For the three Biflustra sp. specimens, the taxonomic decision was more complex due to the debated status of the group. While BOLD identified the specimens as belonging to the genus Membranipora sp., with matches above 90% to a specimen from Los Angeles, California (Table 1), our morphological analysis aligned them more closely with B. tenuis, as illustrated by the Smithsonian Tropical Research Institute [42]. This contrasts with the Membranipora sp. species described in Cook et al. [38]. Notably, Membranipora sp. has a wide, simple opesia and a small gymnocyst, whereas Biflustra sp. features a smaller opesia bordered by a granulated, calcified frontal wall and a more developed gymnocyst [38]. All three specimens shared these latter characteristics (Figure 9), strongly supporting their assignment to Biflustra sp. Moreover, the public BOLD record for Membranipora sp. lacked adequate photographic documentation, further undermining that identification. We believe the Los Angeles specimen was misidentified and is also likely a Biflustra sp. specimen.
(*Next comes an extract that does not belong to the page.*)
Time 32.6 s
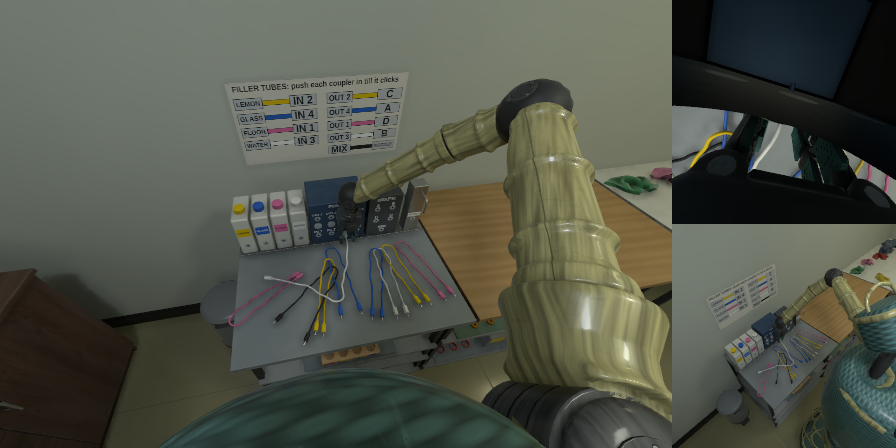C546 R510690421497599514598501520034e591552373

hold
One colony matched O. marioni Jullien, 1882, in BOLD, with a low similarity (84.33%) (Table 1). However, SEM analysis showed strong morphological similarity to S. levinseni, as described by Fransen [40] and the Smithsonian Tropical Research Institute [42]. Since S. levinseni had not previously been recorded in the BOLD database, this constitutes a new entry in the system.
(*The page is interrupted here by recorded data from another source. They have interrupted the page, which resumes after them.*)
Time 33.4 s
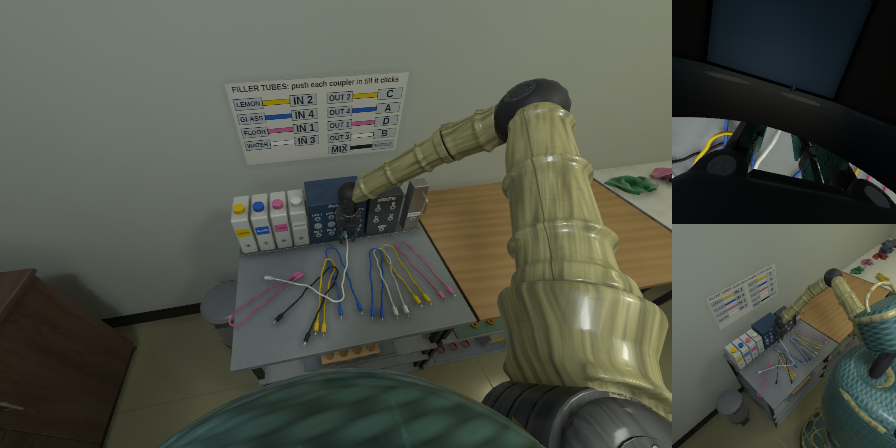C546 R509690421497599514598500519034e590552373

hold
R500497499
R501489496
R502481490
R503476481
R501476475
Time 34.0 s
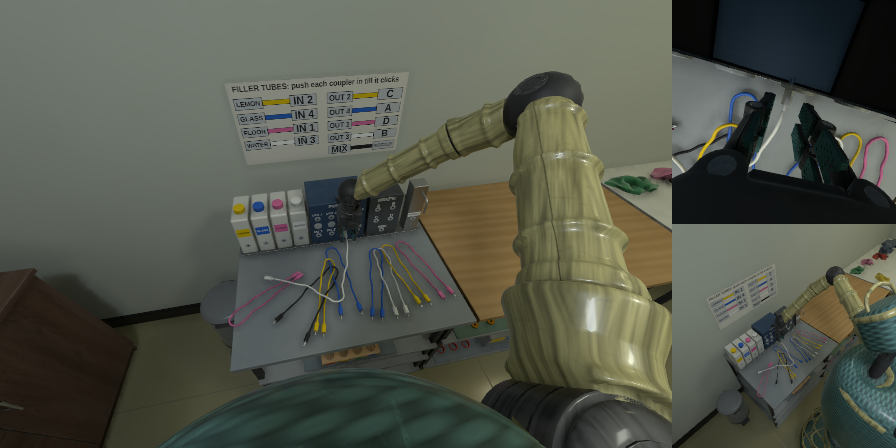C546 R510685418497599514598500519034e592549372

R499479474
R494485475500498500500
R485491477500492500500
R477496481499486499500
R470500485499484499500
For W. arcuata, B. neritina, and S. lafontii, we accepted the original identifications provided by BOLD, as these sequences had high match percentages (>90%) and morphological features consistent with published descriptions [38,39,42]. Cigclisula sp., although matched at a lower percentage (81.76%), was also retained based on comparison with SEM images and known distributions.

The documented capacity for dispersion and colonization by W. arcuata in other regions [44,45] raises the possibility that previously unrecorded species are now established in Costa Rica. While we cannot confirm an invasion due to the lack of long-term historical data, it remains plausible that bryozoans from distant regions may reach and colonize the ACG through various dispersal mechanisms, including biofouling and rafting on floating debris.

5. Conclusions

Five of the nine bryozoan species identified in this study represent new records for Costa Rica: S. lafontii, B. neritina, W. arcuata, S. levinseni, and B. tenuis. These species had not been previously reported by Osburn [17,18,19] or Banta & Carson [13]. Within the Área de Conservación Guanacaste (ACG), we documented seven new records, which include the five species mentioned above, along with P. crosslandi and Cigclisula sp. Of these, three species—S. lafontii, P. crosslandi, and S. levinseni—also represent new genetic sequence entries in public databases. Notably, S. lafontii and S. levinseni are new records for the Eastern Pacific.

This study aims to reinvigorate the study of bryozoans in Costa Rica and provides a foundational reference for future research on the phylum. Our documentation includes both live and SEM images of the specimens, as well as verified records based on morphological and molecular data. We hope this work encourages continued exploration and more comprehensive studies of bryozoans in the Eastern Pacific and the Central American region.